Replaying-the-evolutionary-tape-to-investigate-subgenome-dominance: A Python repository from niederhuth

Title	Authors	Raw data
Replaying the evolutionary tape to investigate subgenome dominance in allopolyploid Brassica napus	Kevin A. Bird, Chad E. Niederhuth, Shujun Ou, Malia Gehan, J. Chris Pires, Zhiyong Xiong, Robert VanBuren Patrick P. Edger	SRA Accession: PRJNA577908

This repository is for DNA methylation scripts and data for the paper: https://nph.onlinelibrary.wiley.com/doi/full/10.1111/nph.17137

Please cite this paper if you use any of the resources here.

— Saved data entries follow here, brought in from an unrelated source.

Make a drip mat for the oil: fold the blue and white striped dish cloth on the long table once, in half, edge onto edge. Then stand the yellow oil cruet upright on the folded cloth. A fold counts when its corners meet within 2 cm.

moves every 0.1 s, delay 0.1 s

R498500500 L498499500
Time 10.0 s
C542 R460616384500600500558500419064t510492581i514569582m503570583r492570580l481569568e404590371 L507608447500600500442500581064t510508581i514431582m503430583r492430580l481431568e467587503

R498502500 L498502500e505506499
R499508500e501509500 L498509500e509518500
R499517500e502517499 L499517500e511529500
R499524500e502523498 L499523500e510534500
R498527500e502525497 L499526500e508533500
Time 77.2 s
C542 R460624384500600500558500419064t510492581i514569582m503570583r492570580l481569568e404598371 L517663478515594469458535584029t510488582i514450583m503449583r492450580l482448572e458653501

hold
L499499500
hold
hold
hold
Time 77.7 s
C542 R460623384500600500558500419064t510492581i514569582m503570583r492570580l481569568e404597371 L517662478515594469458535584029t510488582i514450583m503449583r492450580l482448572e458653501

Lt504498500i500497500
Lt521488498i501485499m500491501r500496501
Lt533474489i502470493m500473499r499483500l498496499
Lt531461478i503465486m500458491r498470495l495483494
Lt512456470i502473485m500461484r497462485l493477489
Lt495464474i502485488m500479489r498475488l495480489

All analyses performed on the Michigan State University High Performance Computing Cluster (HPCC)

To reproduce the analysis, follow these steps:

NOTE #1: This analysis assumes you will be using Anaconda and I have provided a yml file to easily create an environment for repeating analyses.

1) Clone this git repository

git clone https://github.com/niederhuth/Replaying-the-evolutionary-tape-to-investigate-subgenome-dominance  
cd Replaying-the-evolutionary-tape-to-investigate-subgenome-dominance

2) Create the conda environment

conda env create -f scripts/Bnapus-polyploidy.yml

3) You will now need to create a symbolic link within this environment for methylpy to work. This will require you to cd into the environment located in your anaconda (or miniconda) directory.

cd miniconda3/env/Bnapus-polyploidy/lib  
ln -s libgsl.so.23.0.0 libgsl.so.0

4) Return to the cloned git repository

cd ~/Replaying-the-evolutionary-tape-to-investigate-subgenome-dominance

5) Create data and sample folders

mkdir data
cd data
for i in $(sed '1d' ../misc/samples.csv| cut -d ',' -f1)
do
	mkdir $i $i/job_reports
done

7) Setup reference genome for mapping

mv ../ref ./
cd ref
mkdir combined
zcat R500/*.fa.gz TO1000/*.fa.gz 37_Mitochondria.fa.gz 37_Plastid.fa.gz ../../misc/ChrL.fa.gz > tmp
python ../../scripts/py/fix_fasta.py -i tmp -o combined/combined.fa
rm tmp
cd combined
bash ../../../scripts/sh/index.sh
cd ../annotations
for i in *
do
	gunzip $i
done
cd bias
for i in *
do
	gunzip $i
done
cd ../../../

7) Run the setup.sh script (see note #2)

cd <sample_directory>
bash ../../scripts/sh/setup.sh

For the 'mock' sample you will need to combine the sequencing data from the TO1000 & IMB218 samples and add these to the fastq directory. The intention here is to imitate what would happen if you simply "combined" the two methylomes of these species. Since the TO1000 had a lot more reads than IMB218, I recommend downsampling to an equivalent number of reads. The overall impact on the metaplots is pretty minimal though To do this:

cd mock
bash ../../scripts/sh/subsample.sh

8) For each sample, run methylpy

cd <sample_directory>  
bash ../../scripts/sh/run_methylpy.sh

or submit as a job

9) When methylpy is finished, for each sample, you can run the various scripts in the "sh" directory (see note #2)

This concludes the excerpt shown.